Os tiros disparados por torcedores da Geral do Grêmio contra os gremistas Lucas Pereira Ballardin, 16 anos, e Marçal dos Santos, 30, tornaram inadiável o debate de uma questão que não pertence mais só ao âmbito do futebol, mas é tema de segurança pública: como devolver as organizadas dos grandes clubes à civilização?
Desde o bangue-bangue do último domingo, emergem revelações para ajudar no diagnóstico. É consenso que dar ingressos para os líderes venderem em jogos fora de casa é um erro. O lucro da venda de entradas e produtos, somado ao apoio logístico nos estádios e eventuais alianças políticas (a maioria dos integrantes são sócios e votam nas eleições), cria o monstro. Os métodos violentos importados dos barra-bravas argentinos, que estão na gênese deste novo estilo de torcer, surte efeitos explosivos. E incontroláveis — como quebrar o braço do técnico Wanderley Luxemburgo, do Palmeiras, em pleno aeroporto de Congonhas.
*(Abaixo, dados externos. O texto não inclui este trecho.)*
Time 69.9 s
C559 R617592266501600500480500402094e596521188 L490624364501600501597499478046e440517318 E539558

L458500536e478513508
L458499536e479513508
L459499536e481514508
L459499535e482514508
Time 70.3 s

Para conter a violência, todo o rigor é pouco. Em Minas Gerais, torcedores não entram nos estádios com bandeiras inocentes há oito anos, desde quando os mastros viravam armas em brigas.
A partir deste fim de semana, em caráter experimental, a polícia mineira voltará a admiti-las. Mas o torcedor terá de fornecer nome completo, endereço, telefone, identidade, CPF, nomes do pai, da mãe e ainda se apresentar três horas antes no estádio para vistoria.
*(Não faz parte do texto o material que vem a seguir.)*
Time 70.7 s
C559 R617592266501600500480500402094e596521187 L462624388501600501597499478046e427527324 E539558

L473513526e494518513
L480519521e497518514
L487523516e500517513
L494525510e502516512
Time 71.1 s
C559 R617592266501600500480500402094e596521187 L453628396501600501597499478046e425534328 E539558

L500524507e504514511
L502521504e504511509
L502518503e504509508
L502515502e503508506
— Estas torcidas não são associações naturais. Elas têm algum interesse (além do clube). No momento que tu tiras o interesse, acaba a associação — exemplifica o promotor Ricardo Herbstrith, responsável pela denúncia dos episódios do Gre-Nal dos banheiros químicos, em 2006.
Antropólogo estudou torcida em bares com pay-per-view
Outro consenso é a necessidade de punição. O problema é arrumar alguém disposto a isso. No caso dos banheiros químicos, houve denúncia do Ministério Público, mas os acusados foram absolvidos. Uma boa notícia, ao menos, é a adoção dos juizados especiais nos estádios em dias de jogos. Delitos menores são identificados e punidos ali mesmo. Mas falta desbaratar ações organizadas e premeditadas, como as que resultaram nos disparos contra Lucas e Marçal.
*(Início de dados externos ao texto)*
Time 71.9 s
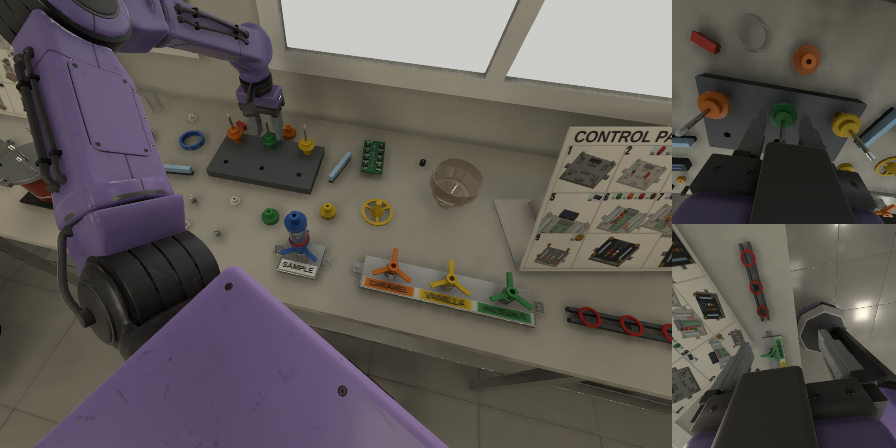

O antropólogo Edison Luis Gastaldo, professor do Programa de Pós-Graduação em Ciências Sociais da Unisinos, estudou o comportamento de torcedores em bares que transmitem jogos da dupla Gre-Nal pelo pay-per-view, entre 2004 e 2007. Presenciou situações limites, mas nunca testemunhou vias de fato. Ele reconhece que o anonimato da multidão pode liberar instintos secretos, mas discorda da tese de que um pacato cidadão pode se tornar criminoso apenas pelo contato com uma horda bárbara.
— Um homem normal, mesmo sob pressão, não põe fogo em banheiro. Não punir os infratores é um precedente perigoso. É sócio? Basta o clube expulsá-lo para servir de exemplo — ensina Gastaldo, que revela preocupação com o caráter fascista de eliminação do adversário e as alegadas motivações racistas para os tiros contra os torcedores.
Enfim, o debate está nas ruas. Já é um começo.